If we need the NaN-suppressing variants too, it seems reasonable to add math.minimumNumber and math.maximumNumber as well (following IEEE-754-2019 nomenclature), or to specify the NaN behavior with an attribute on math.minimum and math.maximum. With nsz, these are @llvm.minnum and @llvm.maxnum, but without it, there’s no direct equivalent – since it seems like a very niche case, it’s probably sufficient to lower it to a sequence of NaN checks to implement NaN suppression followed by @llvm.minimum to implement distinguishing signed zeros.

As an intermediate step to make implementation easier, we could start by lowering math.minimum {nsz} to LLVM as the compare-and-select sequence, to decouple the MLIR changes from the LLVM changes; this (temporarily) foregoes the benefit of letting the target choose a hardware implementation of IEEE-754-2019 minimum for it, but unblocks the pattern-recognition use case described earlier in this thread.

The main open questions I’m aware of are:

  • Do we in fact need a NaN-suppressing version at all?
  • If so, do we prefer two separate sets of ops, or using attributes to configure NaN behavior?
  • Are there any other glaring problems with this plan?

This sounds like a reasonable plan.

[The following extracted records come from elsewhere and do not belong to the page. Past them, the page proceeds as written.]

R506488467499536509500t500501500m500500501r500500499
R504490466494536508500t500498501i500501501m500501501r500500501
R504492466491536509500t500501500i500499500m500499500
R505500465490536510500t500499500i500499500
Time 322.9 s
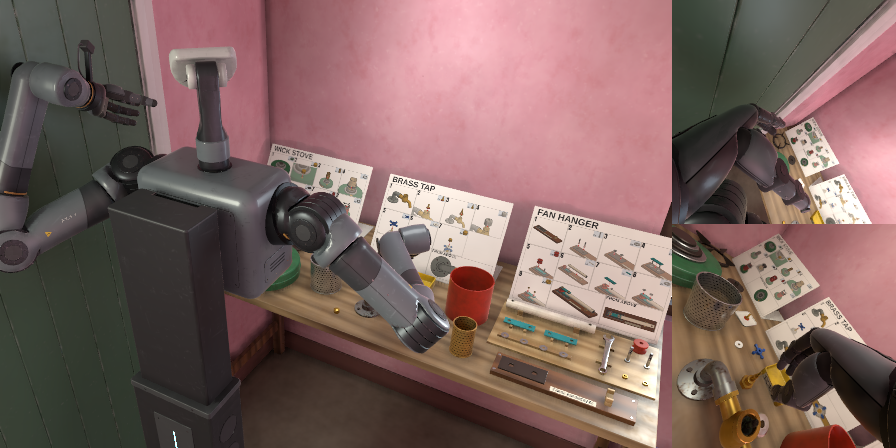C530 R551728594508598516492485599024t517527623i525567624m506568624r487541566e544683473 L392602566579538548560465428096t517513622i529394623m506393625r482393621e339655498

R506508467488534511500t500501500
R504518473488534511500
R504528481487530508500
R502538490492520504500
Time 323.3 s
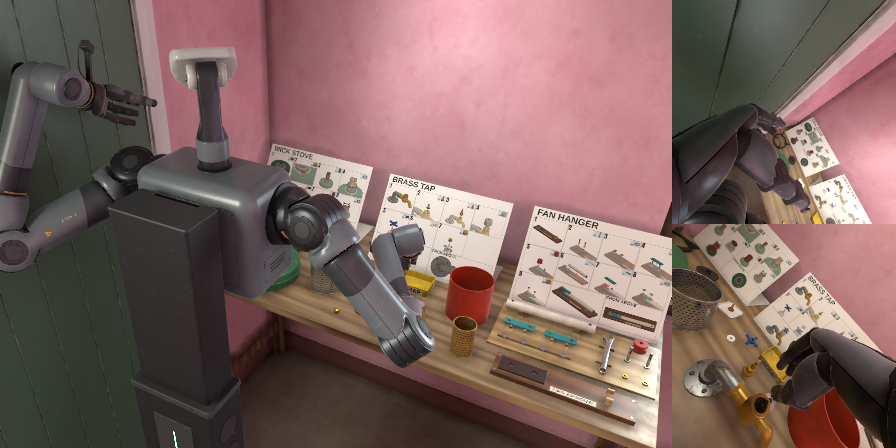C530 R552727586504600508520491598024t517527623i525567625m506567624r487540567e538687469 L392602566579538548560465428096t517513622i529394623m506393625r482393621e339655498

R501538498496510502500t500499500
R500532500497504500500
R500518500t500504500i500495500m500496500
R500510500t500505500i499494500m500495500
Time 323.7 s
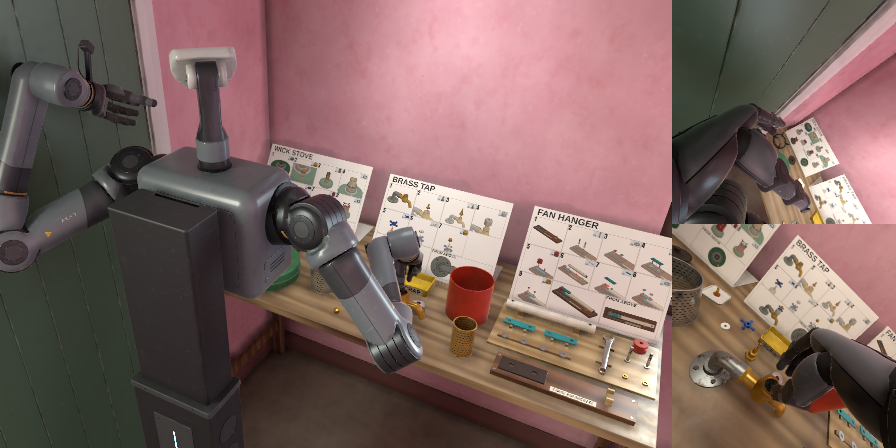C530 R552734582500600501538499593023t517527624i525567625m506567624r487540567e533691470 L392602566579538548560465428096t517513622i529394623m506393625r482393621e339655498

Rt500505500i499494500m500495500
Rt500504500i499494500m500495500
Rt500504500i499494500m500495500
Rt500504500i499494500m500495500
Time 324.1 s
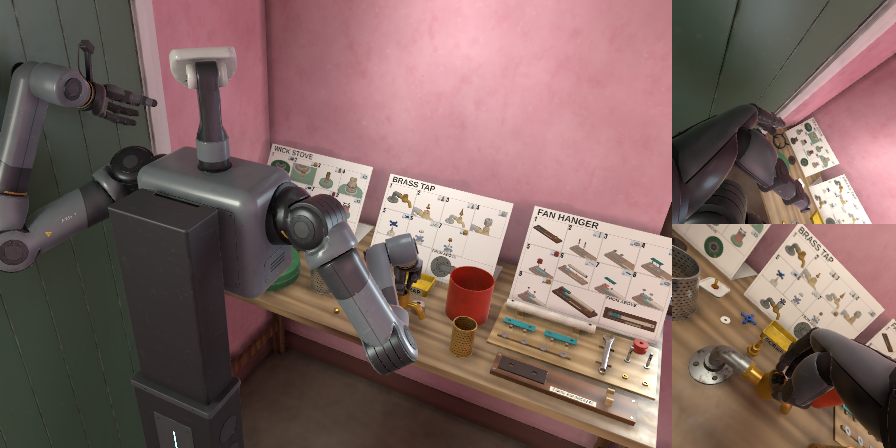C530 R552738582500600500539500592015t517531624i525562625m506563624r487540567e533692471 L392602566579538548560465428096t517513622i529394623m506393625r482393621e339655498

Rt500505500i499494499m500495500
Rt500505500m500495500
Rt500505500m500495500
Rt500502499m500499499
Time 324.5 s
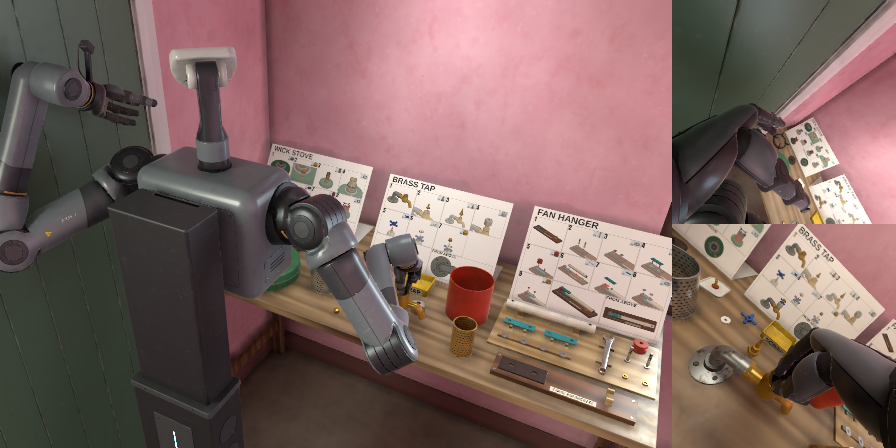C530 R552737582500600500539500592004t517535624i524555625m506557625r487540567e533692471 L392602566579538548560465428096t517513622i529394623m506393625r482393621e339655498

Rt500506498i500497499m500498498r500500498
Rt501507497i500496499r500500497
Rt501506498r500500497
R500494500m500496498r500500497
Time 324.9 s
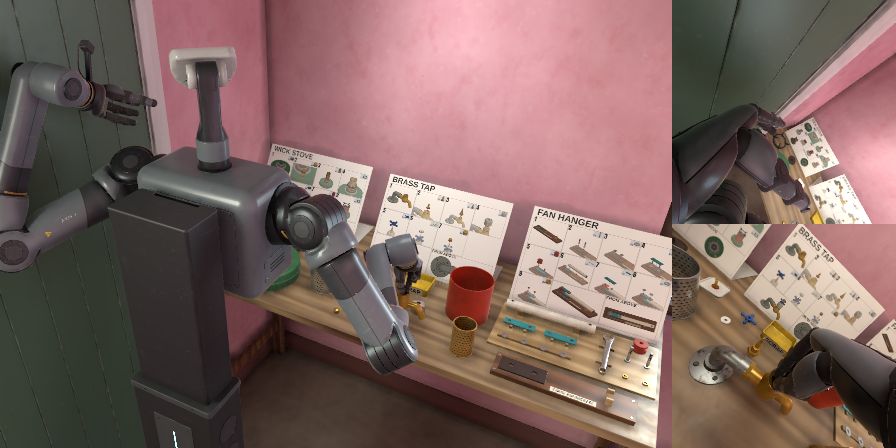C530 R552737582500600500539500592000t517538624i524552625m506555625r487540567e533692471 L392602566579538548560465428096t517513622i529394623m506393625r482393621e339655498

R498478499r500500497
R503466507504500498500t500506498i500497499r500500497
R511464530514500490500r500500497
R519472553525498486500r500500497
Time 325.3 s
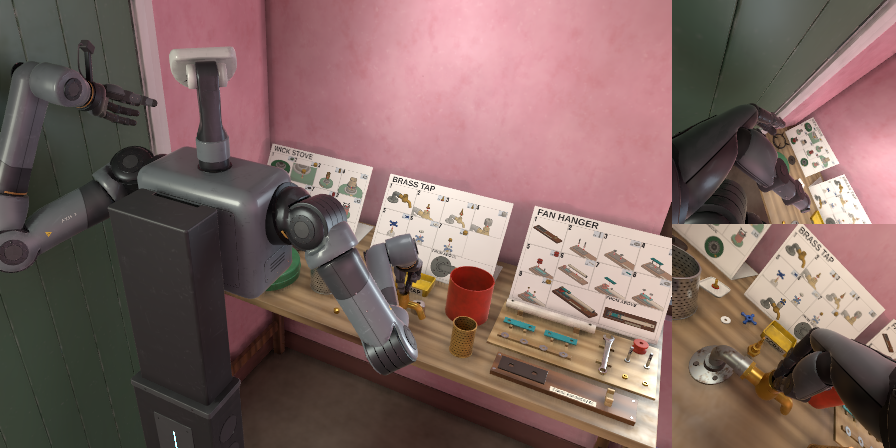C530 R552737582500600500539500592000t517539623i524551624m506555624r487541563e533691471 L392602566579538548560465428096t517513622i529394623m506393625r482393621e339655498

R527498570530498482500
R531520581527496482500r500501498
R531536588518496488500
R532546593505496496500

Initially we also wanted to implement NaN-propagating minimum/maximum. The concern is that there are llvm reduce intrinsics, such as llvm.vector.reduce.fmin.* that use the same semantics as llvm.minnum.* intrinsic (and max equivalents) which would then lead to inconsistencies in behavior with math.minimum/maximum. Perhaps we should add to this plan creating new LLVM intrinsics for llvm.vector.reduce.fmin/fmax that mimic llvm.minimum/maximum as well?

Are there any news on this topic? I’m also hitting this problem as I want to enable min/max reduction in linalg vectorization pattern.

I haven’t seen any code or an agreement on the direction to pursue here, e.g., regarding the NaN semantics above. Math dialect has been split and would be a natural home for such operations if considered useful.

In the meantime, I also needed a matcher for min/max reductions based on compare/select and wrote one here: ⚙ D107549 [mlir] support reductions in SCF to OpenMP conversion. It shouldn’t be terribly hard to adapt to another dialect.